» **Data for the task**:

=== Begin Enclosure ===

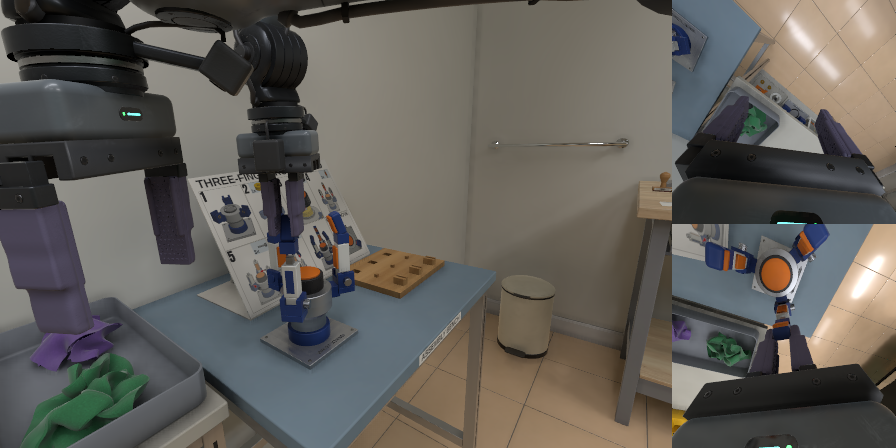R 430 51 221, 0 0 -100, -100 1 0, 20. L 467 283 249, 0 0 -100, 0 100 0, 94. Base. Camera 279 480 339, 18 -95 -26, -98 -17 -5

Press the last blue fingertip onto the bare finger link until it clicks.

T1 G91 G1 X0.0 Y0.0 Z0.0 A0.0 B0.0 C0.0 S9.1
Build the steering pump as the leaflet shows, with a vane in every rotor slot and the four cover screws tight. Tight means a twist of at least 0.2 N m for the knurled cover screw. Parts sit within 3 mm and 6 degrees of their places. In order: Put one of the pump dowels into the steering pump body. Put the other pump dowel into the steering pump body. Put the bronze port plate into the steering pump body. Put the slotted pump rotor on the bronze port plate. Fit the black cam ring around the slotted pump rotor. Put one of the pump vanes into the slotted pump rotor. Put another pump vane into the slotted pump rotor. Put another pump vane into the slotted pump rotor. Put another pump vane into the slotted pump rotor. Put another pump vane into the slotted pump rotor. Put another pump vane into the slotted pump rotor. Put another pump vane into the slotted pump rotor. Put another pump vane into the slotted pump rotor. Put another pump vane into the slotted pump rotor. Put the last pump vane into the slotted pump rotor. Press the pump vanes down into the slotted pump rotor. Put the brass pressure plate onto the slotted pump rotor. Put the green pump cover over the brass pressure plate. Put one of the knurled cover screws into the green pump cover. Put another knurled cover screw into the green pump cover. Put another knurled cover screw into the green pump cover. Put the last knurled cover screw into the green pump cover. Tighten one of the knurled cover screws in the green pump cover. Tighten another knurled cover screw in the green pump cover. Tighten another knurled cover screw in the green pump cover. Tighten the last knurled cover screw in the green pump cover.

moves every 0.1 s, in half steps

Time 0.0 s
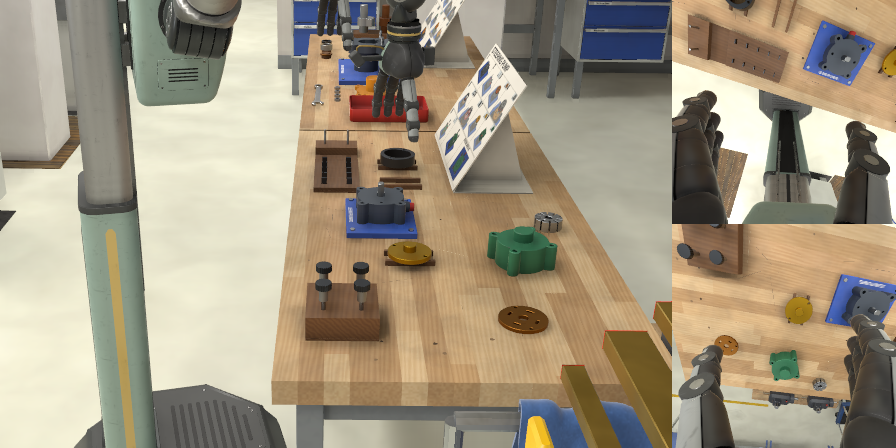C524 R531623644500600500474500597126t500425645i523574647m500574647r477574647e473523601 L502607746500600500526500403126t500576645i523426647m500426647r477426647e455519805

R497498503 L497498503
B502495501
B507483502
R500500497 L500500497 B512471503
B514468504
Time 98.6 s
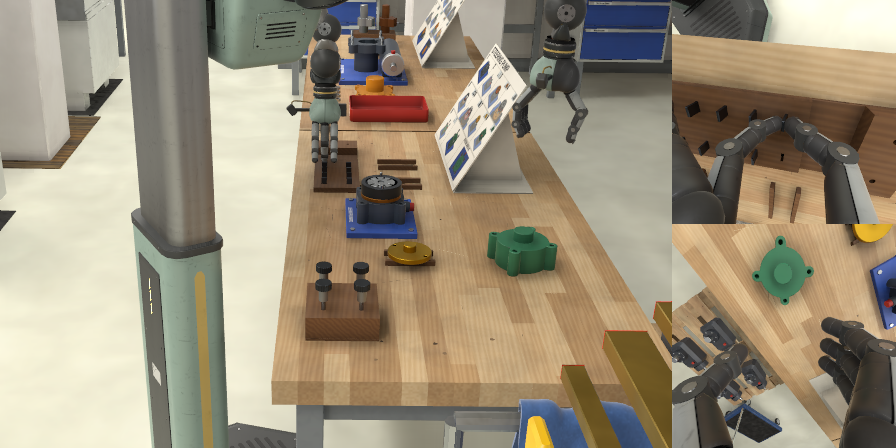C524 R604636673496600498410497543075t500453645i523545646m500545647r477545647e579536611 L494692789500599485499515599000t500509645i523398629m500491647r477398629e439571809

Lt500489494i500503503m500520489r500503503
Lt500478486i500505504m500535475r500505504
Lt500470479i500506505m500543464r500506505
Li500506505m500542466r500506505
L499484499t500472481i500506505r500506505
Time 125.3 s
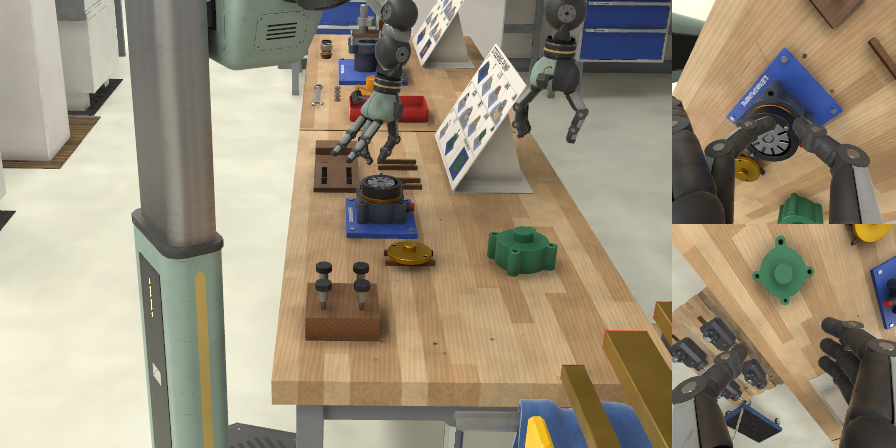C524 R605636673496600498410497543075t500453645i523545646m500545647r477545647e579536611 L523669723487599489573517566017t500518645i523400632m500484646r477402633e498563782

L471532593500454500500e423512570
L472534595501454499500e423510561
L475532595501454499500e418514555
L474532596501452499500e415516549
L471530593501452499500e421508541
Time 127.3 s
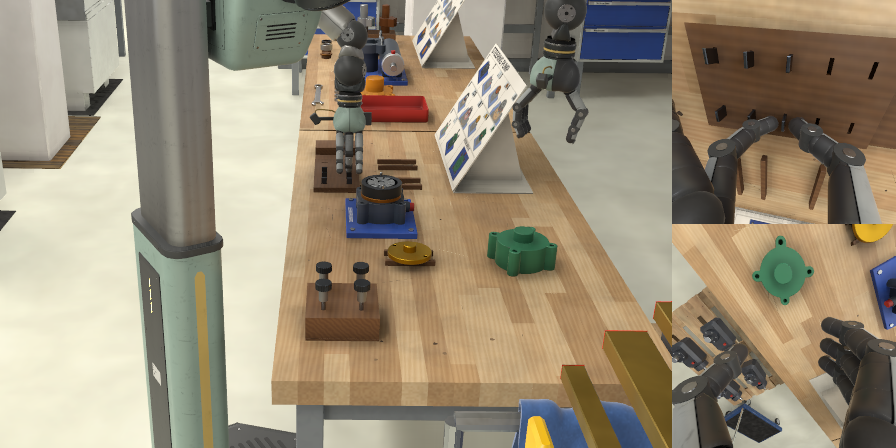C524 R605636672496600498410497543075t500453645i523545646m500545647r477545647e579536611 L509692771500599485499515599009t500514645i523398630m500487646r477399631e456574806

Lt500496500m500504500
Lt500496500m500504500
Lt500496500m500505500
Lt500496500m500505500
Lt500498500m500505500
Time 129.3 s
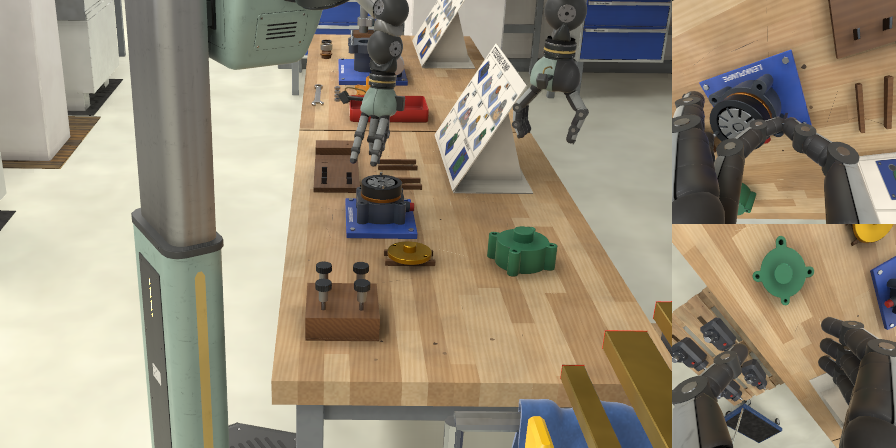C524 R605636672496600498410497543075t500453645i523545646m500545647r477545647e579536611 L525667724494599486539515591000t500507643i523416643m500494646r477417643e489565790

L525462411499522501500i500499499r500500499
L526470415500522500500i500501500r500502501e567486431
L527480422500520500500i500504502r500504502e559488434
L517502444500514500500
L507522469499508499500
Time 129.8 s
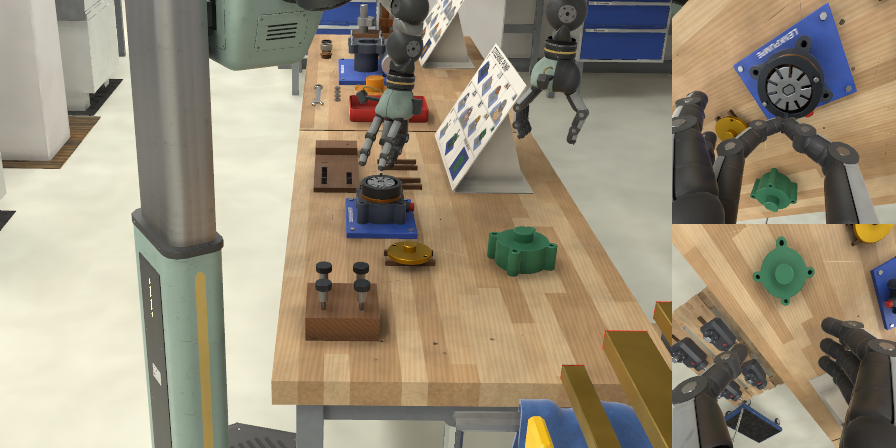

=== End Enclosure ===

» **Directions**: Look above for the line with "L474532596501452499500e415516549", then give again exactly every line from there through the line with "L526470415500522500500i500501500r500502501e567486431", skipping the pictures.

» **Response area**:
L474532596501452499500e415516549
L471530593501452499500e421508541
Time 127.3 s
C524 R605636672496600498410497543075t500453645i523545646m500545647r477545647e579536611 L509692771500599485499515599009t500514645i523398630m500487646r477399631e456574806

Lt500496500m500504500
Lt500496500m500504500
Lt500496500m500505500
Lt500496500m500505500
Lt500498500m500505500
Time 129.3 s
C524 R605636672496600498410497543075t500453645i523545646m500545647r477545647e579536611 L525667724494599486539515591000t500507643i523416643m500494646r477417643e489565790

L525462411499522501500i500499499r500500499
L526470415500522500500i500501500r500502501e567486431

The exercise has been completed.